Action
Changes
Things
Right action leads to right thinking. Not the other way around. It’s not enough merely to know or understand. You don’t get to experience swimming by sitting at the edge of the pool. And once you’re in the water, if you want to stay afloat, you’ll need to move your arms and legs rather than just think about it.
Action is also what will enable you to make the journey from the head to the heart. So throughout this journey you’ll be reminded to ACT.
The exercises that each chapter contains are actions in their own right. They are an integral part of the journey as they help you to action what you’re learning.
For decades I tried to work things out in my head. I lived with a mountain of self-help books by my bed. I’d read a chapter or two until I found an insight that made me feel momentarily better. Then I’d recommend it to someone else as a brilliant read. I thought I could get rid of my pain by understanding and knowing. I’d lie awake at night looking at things from every angle, stuck in analysis paralysis. In the end, a combination of whisky, sleeping pills and tranquilizers was the only way I could get any peace from the constant noise in my head. It was revolutionary to me when someone suggested I move a muscle to change a thought. I thought I had to wait for my thoughts to change before I could act. Now I know it’s the other way round. Right action creates right thinking and self-esteem to boot.
JN
I have to say that even though I was introduced to these practices decades ago, I still find the doing of them hard. Even though I know what’s best for me and have experienced first hand the difference they make to my entire life, my brain still wants to forget that I feel better when I practise them daily. Maybe it’s the fact that they work that makes the challenge greater – my ingrained, stubborn self-sabotage doesn’t want me well, or maybe it’s my internal rebel that says, ‘Don’t tell me what to do!’ or perhaps it’s just plain laziness. Whatever my resistance is, the fact is, when I do them, they work.
GA
Commitment
There’s only one thing you need to agree to for the principles in this book to work. It’s a commitment to be willing. Willing to try. Willing to pick yourself up when you mess up (which we all do) and to try again.
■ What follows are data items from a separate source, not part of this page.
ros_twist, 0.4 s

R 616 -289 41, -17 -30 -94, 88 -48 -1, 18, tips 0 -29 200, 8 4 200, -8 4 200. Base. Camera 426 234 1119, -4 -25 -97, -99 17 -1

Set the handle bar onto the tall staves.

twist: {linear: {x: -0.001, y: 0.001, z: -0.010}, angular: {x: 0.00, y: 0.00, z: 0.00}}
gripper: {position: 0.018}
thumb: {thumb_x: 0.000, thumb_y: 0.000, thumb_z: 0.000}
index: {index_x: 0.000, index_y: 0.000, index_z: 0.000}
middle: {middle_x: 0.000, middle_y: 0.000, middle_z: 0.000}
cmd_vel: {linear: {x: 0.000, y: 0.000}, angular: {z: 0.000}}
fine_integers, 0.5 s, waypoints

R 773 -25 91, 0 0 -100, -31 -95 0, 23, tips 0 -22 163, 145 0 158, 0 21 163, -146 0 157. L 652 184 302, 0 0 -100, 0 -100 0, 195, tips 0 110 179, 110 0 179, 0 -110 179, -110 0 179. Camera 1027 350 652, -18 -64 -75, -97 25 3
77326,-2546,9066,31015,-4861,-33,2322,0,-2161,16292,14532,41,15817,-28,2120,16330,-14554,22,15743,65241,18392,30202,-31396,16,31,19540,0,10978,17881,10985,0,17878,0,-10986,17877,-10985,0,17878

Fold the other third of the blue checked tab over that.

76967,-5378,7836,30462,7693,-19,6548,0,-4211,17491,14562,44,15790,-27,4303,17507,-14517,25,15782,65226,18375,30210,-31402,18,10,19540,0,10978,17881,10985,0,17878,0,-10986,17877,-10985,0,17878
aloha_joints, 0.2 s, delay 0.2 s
Anyone can make this commitment. It doesn’t require education, status or wealth. And it certainly doesn’t require perfection.
Nothing in this book needs to be done ‘right’ or ‘perfectly’. The P-word, perfectionism, should be banned. It causes all of us monumental problems – in society’s expectations of us and the demands we make on ourselves. We are not cardboard cut-outs. We are individuals. That means each one of us is complicated and real, with our own unique and often messy layers of emotional wounding.
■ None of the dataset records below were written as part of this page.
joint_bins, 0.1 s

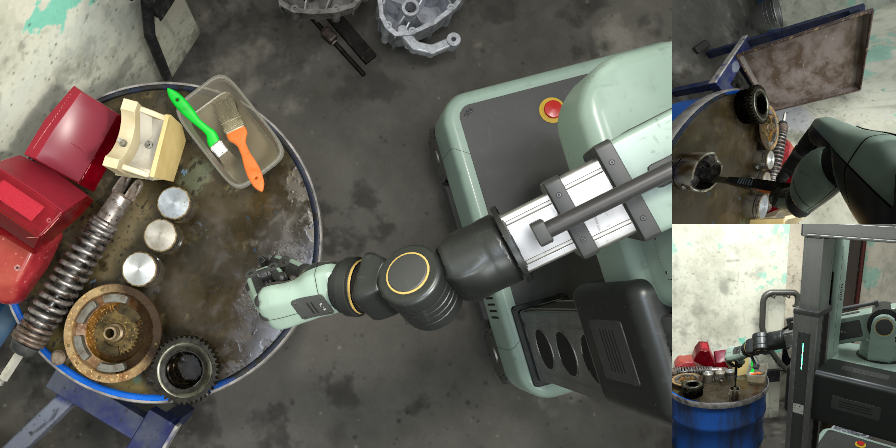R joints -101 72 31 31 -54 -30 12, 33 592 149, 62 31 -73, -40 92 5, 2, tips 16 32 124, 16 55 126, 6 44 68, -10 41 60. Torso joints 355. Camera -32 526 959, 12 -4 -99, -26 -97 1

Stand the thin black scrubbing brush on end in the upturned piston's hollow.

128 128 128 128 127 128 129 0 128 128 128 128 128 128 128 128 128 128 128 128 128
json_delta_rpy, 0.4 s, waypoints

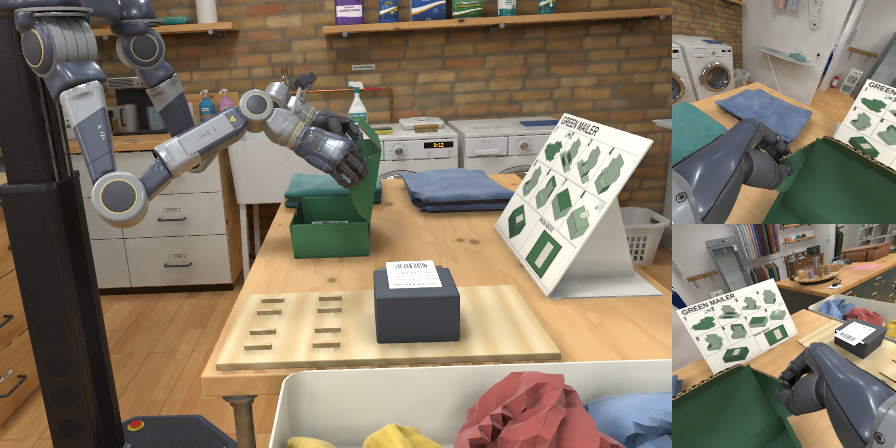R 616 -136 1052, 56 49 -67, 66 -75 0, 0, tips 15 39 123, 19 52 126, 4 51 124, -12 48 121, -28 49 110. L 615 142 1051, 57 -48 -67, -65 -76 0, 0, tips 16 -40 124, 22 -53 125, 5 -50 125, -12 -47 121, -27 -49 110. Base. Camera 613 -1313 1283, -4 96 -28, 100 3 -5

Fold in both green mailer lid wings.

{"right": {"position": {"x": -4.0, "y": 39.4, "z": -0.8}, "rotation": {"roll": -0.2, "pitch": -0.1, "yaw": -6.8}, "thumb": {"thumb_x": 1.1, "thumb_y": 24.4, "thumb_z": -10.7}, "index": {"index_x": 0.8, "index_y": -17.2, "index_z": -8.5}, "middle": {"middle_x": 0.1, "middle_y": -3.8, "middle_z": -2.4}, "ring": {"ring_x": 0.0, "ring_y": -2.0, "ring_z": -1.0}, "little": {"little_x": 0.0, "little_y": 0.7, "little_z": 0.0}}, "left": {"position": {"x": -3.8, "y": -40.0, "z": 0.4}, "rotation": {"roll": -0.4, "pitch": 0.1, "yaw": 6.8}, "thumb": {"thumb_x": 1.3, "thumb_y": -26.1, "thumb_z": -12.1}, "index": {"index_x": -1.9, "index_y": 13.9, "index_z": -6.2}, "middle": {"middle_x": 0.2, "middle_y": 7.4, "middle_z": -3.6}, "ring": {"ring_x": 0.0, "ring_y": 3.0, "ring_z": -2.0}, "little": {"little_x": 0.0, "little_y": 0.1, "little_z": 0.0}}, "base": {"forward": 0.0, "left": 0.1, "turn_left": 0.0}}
Your head will present you with a thousand excuses, but you can and will find the time. You can and will find the space. You can and will find the courage. That which is no longer necessary to your well-being will fall away.
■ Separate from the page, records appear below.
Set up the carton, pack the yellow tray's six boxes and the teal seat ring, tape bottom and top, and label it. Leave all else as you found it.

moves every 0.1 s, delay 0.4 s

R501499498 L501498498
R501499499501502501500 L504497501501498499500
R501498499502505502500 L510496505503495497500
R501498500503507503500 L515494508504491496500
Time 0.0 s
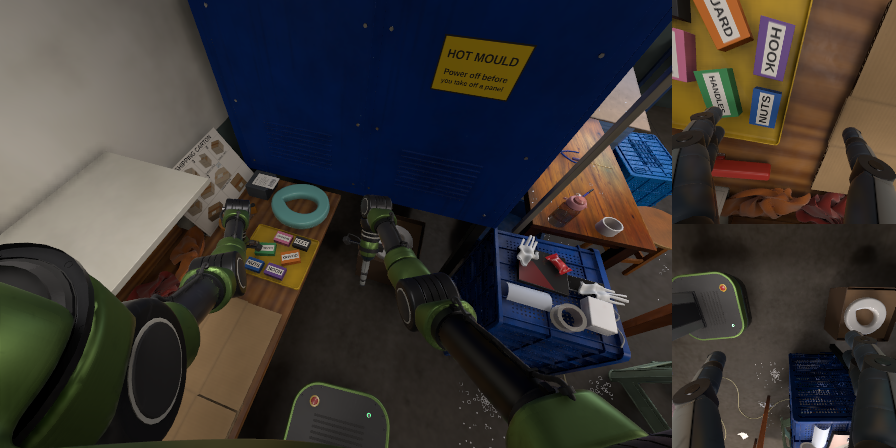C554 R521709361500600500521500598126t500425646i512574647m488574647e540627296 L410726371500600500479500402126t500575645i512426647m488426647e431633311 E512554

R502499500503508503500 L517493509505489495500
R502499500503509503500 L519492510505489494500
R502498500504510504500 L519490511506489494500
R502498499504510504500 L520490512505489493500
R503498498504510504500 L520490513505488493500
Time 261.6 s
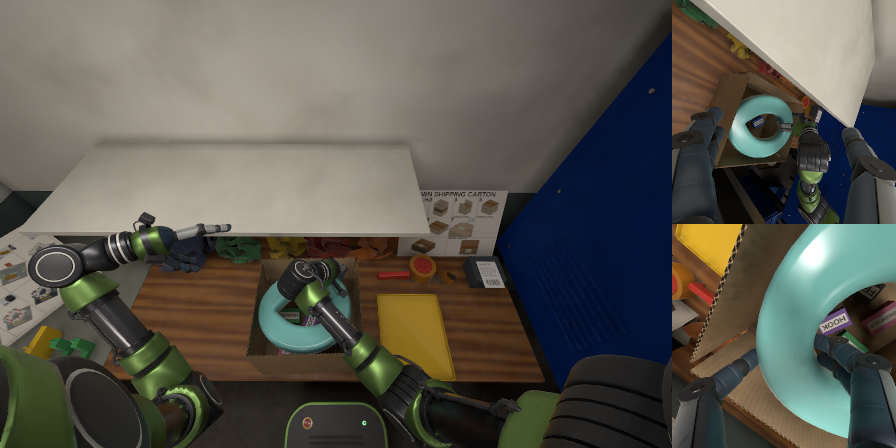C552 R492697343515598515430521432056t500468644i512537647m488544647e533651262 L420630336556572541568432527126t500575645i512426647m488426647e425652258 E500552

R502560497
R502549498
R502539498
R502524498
The Nine Principles that follow are for you personally and also for the world you inhabit.
They are not just for your yoga mat or your place of worship. They are for the big decisions and for the small. They work just as well in helping you choose how to vote as they do in the grocery store aisle as they do in your intimate relationships. Nothing is too important or too mundane for them to have an impact on. Don’t keep them just for crises – they will work in every aspect of your daily life. We promise.
This is a journey towards love.
Prepare to be amazed.
Principle 1
Getting Real
‘To be oneself, simply oneself, is so amazing and utterly unique an experience that it’s hard to convince oneself so singular a thing happens to everybody.’
SIMONE DE BEAUVOIR
Honesty is the guide that leads us home. It returns us to our true selves and enables us to live authentically, courageously and congruently.
Most of us do our best to tell the truth. We might tell the occasional white lie to avoid hurting someone’s feelings or exaggerate a story for the sake of effect, but aside from that we try to be honest.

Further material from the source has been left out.